Every old record had been lost and destroyed, so that, before this, Roman history can only be hearsay, derived from what the survivors recollected; and the whole of the buildings, temples, senate-house, and dwellings lay in ruins. Some of the citizens wished to change the site of the city to Veii; but Camillus, who was Dictator, was resolved to hold fast by the hearths of their fathers, and while the debate was going on in the ruins of the senate-house a troop of soldiers were marching in, and the centurion was heard calling out, "Plant your ensign here; this is a good place to stay in." "A happy omen," cried one of the senators; "I adore the G.o.ds who gave it." So it was settled to rebuild the city, and in digging among the ruins there were found the golden rod of Romulus, the brazen tables on which the Laws of the Twelve Tables were engraved, and other bra.s.ses with records of treaties with other nations.

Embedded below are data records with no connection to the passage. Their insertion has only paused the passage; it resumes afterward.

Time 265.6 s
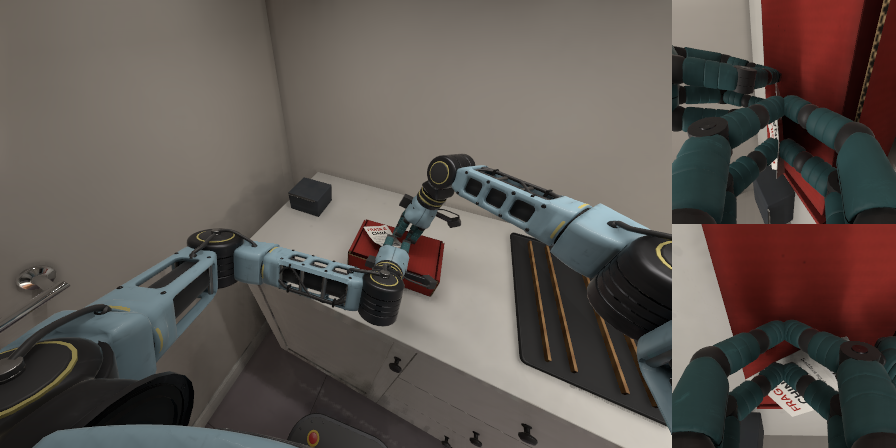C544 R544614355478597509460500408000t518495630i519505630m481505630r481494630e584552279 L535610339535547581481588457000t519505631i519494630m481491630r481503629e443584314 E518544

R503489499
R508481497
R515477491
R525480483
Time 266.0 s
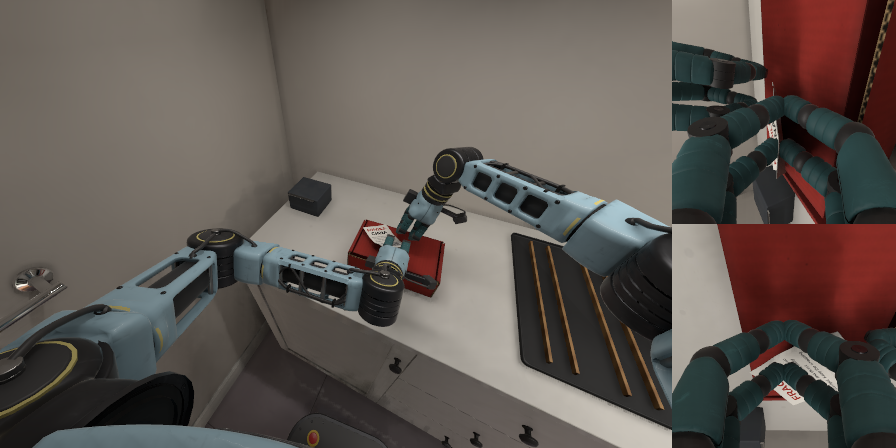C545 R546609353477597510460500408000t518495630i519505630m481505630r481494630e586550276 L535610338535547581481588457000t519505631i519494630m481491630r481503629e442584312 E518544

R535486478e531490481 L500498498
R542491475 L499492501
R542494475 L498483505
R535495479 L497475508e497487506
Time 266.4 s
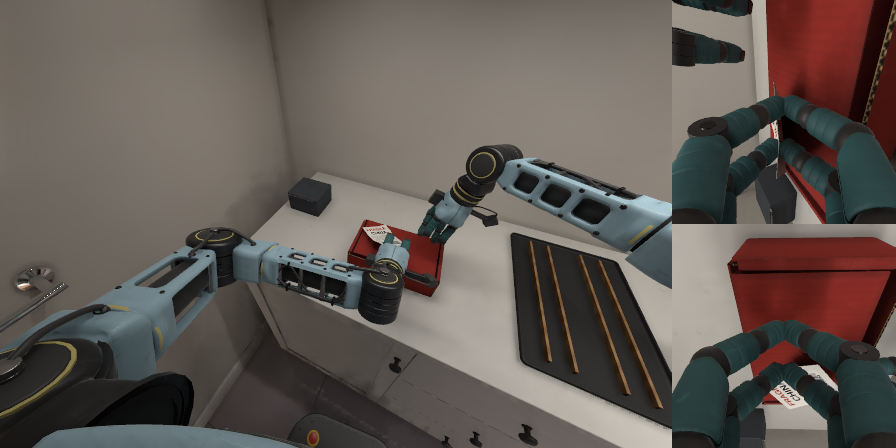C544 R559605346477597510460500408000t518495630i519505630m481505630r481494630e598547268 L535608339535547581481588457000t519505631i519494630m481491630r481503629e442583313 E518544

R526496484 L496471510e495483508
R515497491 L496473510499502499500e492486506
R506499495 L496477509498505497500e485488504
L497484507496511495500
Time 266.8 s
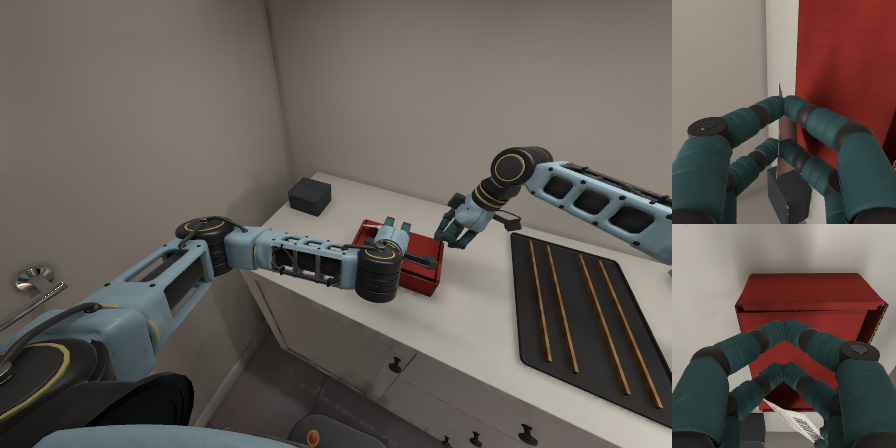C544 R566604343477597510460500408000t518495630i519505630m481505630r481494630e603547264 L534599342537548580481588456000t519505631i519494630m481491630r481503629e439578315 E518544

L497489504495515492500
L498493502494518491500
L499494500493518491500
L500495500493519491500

Fabius was accused of having done all the harm by having broken the law of nations, but he was spared at the entreaty of his friends.

Manlius was surnamed Capitolinus, and had a house granted him on the Capitol; and Camillus when he laid down his dictatorship, was saluted as like Romulus--another founder of Rome.

The new buildings were larger and more ornamented than the old ones; but the lines of the old underground drains, built in the mighty Etruscan fashion by the elder Tarquin as it was said, were not followed, and this tended to render Rome more unhealthy, so that few of her richer citizens lived there in summer or autumn, but went out to country houses on the hills.

[Ill.u.s.tration: ENTRY OF THE FORUM ROMANUM BY THE VIA SACRA]

CHAPTER XIII.

THE PLEBEIAN CONSULATE.

B.C. 367.

All the old enemies of Rome attacked her again when she was weak and rising out of her ruins, but Camillus had wisely persuaded the Romans to add the people of Veii, Capena, and Falerii to the number of their citizens, making four more tribes; and this addition to their numbers helped them beat off their foes.

But this enlarged the number of the plebeians, and enabled them to make their claims more heard. Moreover, the old quarrel between poor and rich, debtor and creditor, broke out again. Those who had saved their treasure in the time of the sack had made loans to those who had lost to enable them to build their houses and stock their farms again, and after a time they called loudly for payment, and when it was not forthcoming had the debtors seized to be sold as slaves. Camillus himself was one of the hardest creditors of all, and the barracks where slaves were placed to be sold were full of citizens.